23. Mai 2017, Kreuth am Tegernsee, abends.
Gutes, lauschendes, tief einsaugendes Lauschen auf die Landleute beim Viehtrieb in Kreuth! Das ist ja genau die Sprache, die mir in die früheste Kindheit hineinschallte, meiner Mutter Sprache – Bairisch, ein Idiom, dessen ich mich bei meinen gelegentlichen Aufenthalten in meinem Herkunftsland gern auch selbst befleißige.
Vergessen wir nicht, wir sind hier am Tegernsee auf ältestem deutschem Kulturboden. Der älteste erhaltene deutsche Roman überhaupt, der berühmte Ruodlieb – ein lateinisch verfasstes Versepos – stammt aus dem Kloster Tegernsee! Er wurde gut 9 Jahrhunderte vor Thomas Manns Doktor Faustus verfasst, diesem Schicksalsroman, dessen letzte, dramatisch zugespitzte Szenen ebenfalls im oberbayrischen Voralpenland spielen. Ja, die in Pfeiffering ausgemalten Schlussbilder, der gutmütige Dr. phil. Serenus Zeitblom hätte sie auch hier ansiedeln können.

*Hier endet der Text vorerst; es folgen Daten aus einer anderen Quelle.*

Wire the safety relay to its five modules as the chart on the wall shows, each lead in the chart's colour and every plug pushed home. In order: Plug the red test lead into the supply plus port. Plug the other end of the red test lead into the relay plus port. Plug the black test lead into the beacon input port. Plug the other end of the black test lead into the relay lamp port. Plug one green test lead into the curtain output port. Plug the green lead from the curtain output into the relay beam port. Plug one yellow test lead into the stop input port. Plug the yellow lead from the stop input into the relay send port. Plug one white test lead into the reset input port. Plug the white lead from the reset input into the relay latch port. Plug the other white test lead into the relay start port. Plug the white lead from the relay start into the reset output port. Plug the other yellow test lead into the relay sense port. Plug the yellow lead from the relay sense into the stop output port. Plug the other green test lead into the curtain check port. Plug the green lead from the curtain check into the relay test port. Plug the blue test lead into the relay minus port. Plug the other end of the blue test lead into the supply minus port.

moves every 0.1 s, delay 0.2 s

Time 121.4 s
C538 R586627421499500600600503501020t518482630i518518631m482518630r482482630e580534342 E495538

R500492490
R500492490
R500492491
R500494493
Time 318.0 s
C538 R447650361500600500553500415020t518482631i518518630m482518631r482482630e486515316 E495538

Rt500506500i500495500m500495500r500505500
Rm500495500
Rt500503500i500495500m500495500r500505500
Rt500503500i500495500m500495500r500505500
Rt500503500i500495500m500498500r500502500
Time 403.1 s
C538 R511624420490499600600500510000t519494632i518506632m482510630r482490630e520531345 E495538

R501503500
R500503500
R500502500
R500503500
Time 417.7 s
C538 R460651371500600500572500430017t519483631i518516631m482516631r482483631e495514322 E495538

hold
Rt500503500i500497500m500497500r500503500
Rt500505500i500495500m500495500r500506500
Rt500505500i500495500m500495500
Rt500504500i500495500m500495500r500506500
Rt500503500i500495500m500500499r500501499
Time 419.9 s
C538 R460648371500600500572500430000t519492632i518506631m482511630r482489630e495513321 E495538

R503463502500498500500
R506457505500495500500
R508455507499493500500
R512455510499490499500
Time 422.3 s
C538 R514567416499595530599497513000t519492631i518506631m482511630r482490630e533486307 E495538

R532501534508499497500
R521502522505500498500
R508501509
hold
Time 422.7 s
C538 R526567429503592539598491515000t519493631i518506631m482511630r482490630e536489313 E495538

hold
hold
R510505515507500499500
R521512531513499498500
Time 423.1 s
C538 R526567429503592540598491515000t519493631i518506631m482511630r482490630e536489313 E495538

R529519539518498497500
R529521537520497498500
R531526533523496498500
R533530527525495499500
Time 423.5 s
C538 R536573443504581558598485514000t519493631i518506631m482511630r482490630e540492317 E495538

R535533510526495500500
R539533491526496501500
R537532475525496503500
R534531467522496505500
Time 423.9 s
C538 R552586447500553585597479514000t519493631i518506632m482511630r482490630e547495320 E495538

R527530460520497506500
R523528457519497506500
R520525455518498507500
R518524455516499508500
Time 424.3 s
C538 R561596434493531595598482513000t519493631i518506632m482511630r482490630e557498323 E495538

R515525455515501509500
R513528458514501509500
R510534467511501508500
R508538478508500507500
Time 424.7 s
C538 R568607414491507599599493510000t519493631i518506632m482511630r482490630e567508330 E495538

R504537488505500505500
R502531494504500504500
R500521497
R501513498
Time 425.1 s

Bild: eine Kreuther Ziegenherde am 23. Mai 2017, wenige Momente nach dem Austrieb aus dem Stall. Unsicher taumelnd tollen die Ziegen umher. Nach der Sicherheit des Stalls, wo ihnen Tag um Tag das Futter gereicht wurde, löst die Freiheit des Graslandes einen rauschartigen Tanz aus. Die Herde bleibt sicherheitshalber vorerst zusammen. Die Herde bietet Schutz angesichts des Neuen, das da kommen mag.